COLUMBIA’S MUSLIM PRESIDENT FINALLY CAVES

Columbia University president grilled about campus antisemitism at congressional hearing

Nemat “Minouche” Shafik is the latest Ivy League president to testify about antisemitism on campus before the Committee on Education and the Workforce. Nemat Shafik

Columbia University’s president strongly denounced antisemitism during a congressional hearing Wednesday, saying that after Hamas’ Oct. 7 attack, “the world changed, and so did my focus.”

Earlier, Shafik – trying to straddle between condemning antisemitism and permitting statements that some defined as free speech – struggled when confronted by Lisa McClain, the Republican representative from Michigan over the slogan “from the river to the sea” and support for a Palestinian intifada (uprising).
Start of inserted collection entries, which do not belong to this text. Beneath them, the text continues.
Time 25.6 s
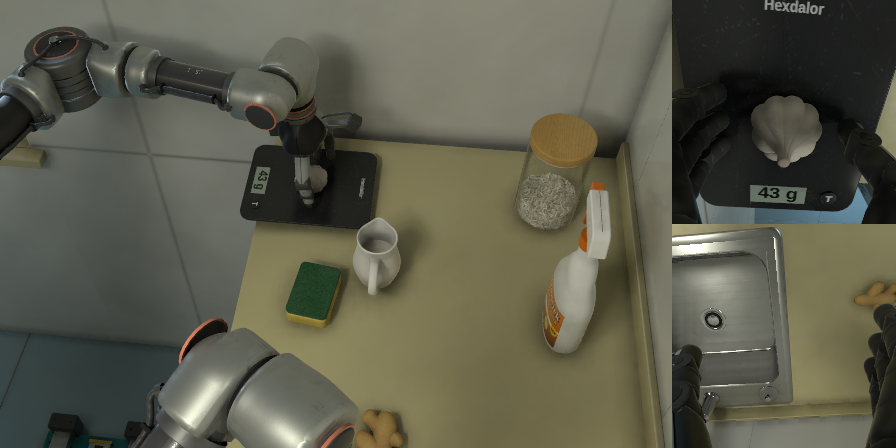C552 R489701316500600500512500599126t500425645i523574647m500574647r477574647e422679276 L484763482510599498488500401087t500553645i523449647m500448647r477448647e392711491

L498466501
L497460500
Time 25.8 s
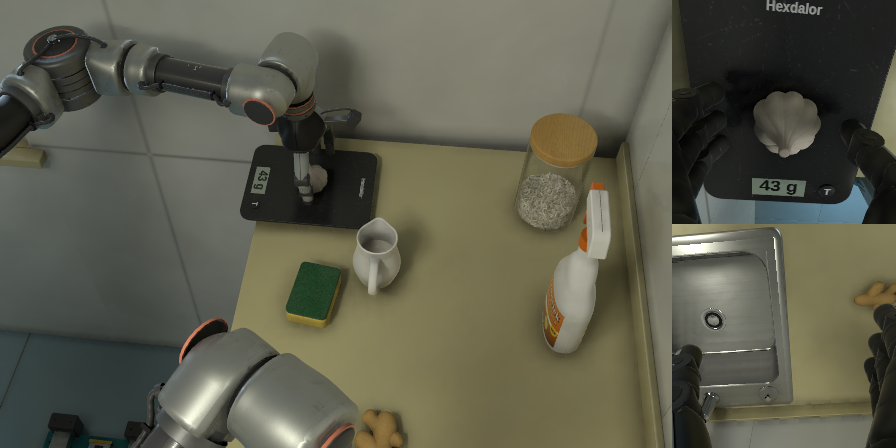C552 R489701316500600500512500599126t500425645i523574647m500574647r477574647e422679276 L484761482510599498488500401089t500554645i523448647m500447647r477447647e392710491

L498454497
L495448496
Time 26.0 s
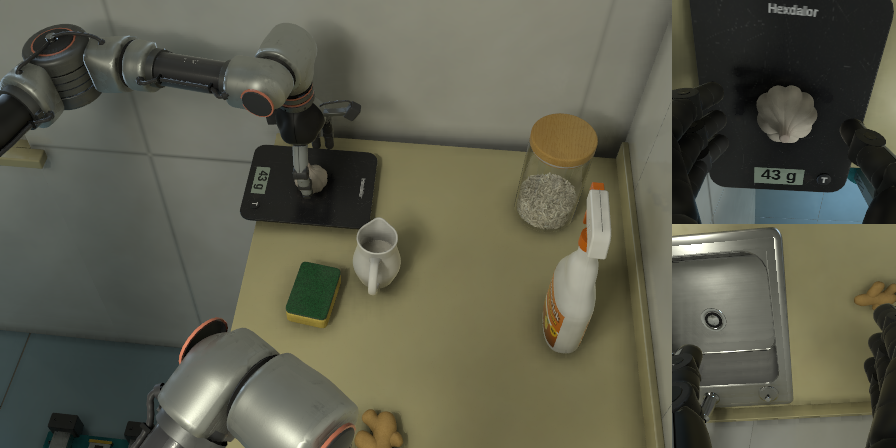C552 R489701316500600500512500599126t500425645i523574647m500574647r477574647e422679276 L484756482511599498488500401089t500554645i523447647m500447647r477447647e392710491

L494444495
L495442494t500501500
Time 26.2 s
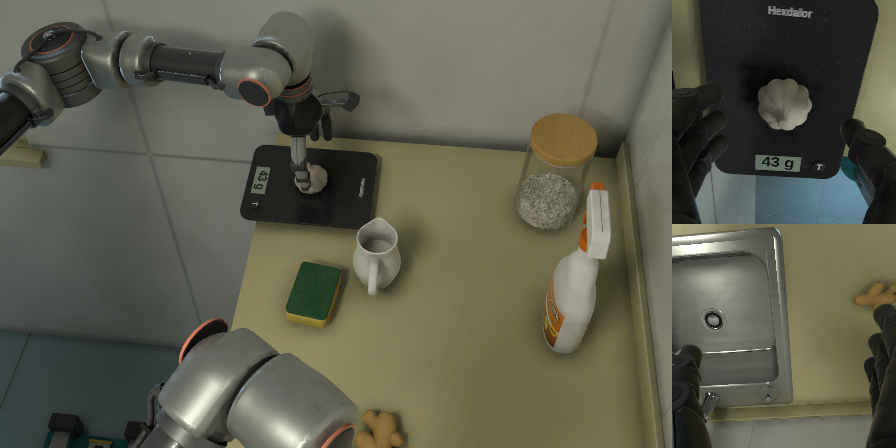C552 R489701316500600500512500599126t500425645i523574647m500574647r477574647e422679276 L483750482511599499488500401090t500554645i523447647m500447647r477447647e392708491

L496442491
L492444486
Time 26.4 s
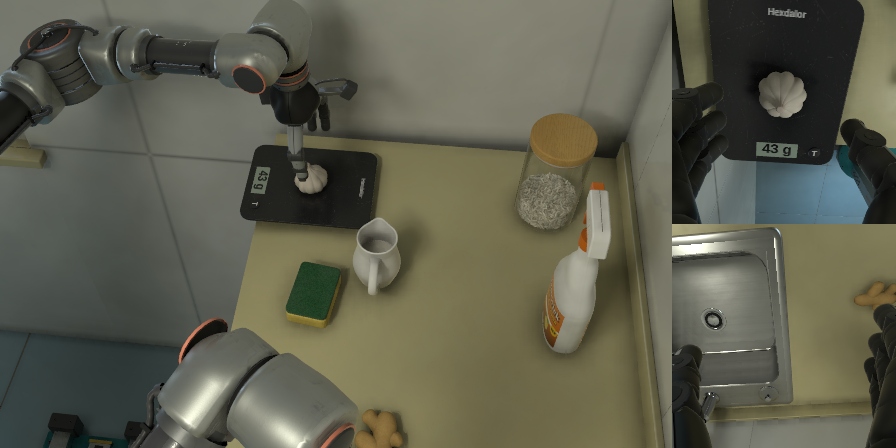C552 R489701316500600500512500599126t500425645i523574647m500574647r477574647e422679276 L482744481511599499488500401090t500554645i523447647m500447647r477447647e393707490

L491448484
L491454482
“Are mobs shouting from the River to the Sea Palestine will be free or long live the infitada [sic] …antisemitic comments?” McClain asked.

“When I hear those terms, I find them very upsetting,” Shafik responded.

“That’s a great answer to a question I didn’t ask, so let me repeat the question,” McClain persisted. Shafik answered: “I hear them as such. Some people don’t.”

“Why is it so tough?” McClain pressed. In answer, Shafik said: “Because it’s a difficult issue because some hear it as antisemitic others do not.”

She eventually appeared to fold under pressure, answering “yes” and laughing nervously after McClain posed the same question to the president’s fellow Columbia staff, all of whom agreed that it was antisemitic.

“Antisemitism has no place on our campus, and I am personally committed to doing everything I can to confront it directly,” President Nemat “Minouche” Shafik told the Republican-led House Committee on Education and the Workforce. “Israel was brutally attacked by Hamas terrorists and very soon it became clear that these horrific events would ignite fear and anguish across our campus.”

Shafik faced questions about her handling of antisemitism on campus after the Oct. 7 attack alongside two members of Columbia’s Board of Trustees and the head of the university’s antisemitism task force. She faced particular scrutiny for how the university handled faculty members who made comments about Hamas that were perceived as antisemitic.

Rep. Tim Walberg, R-Mich., grilled Shafik about Joseph Massad, a tenured professor in Columbia’s Middle Eastern, South Asian, and African Studies department who published comments in October calling Hamas’ attack a “stunning victory.”

“I do condemn his statement. I am appalled by what he said,” Shafik responded. “He has been spoken to.”

The hearing became particularly heated when Rep. Elise Stefanik, R-N.Y., pressed Shafik about why Massad is still listed on Columbia’s website as the chair of the academic review committee.

Stefanik asked Shafik for her commitment that Massad would be removed as chair, and Shafik said she would get back to her.

Stefanik also questioned Shafik about Mohamed Abdou, a visiting professor at the Middle East Institute at Columbia. She referred to an Oct. 11 post on Facebook in which Abdou wrote, “Yes, I’m with the muqawamah (the resistance) be it Hamas and Hezbollah and Islamic Jihad but up to a point.”

When asked about consequences, Shafik said Abdou “will never work at Columbia again.”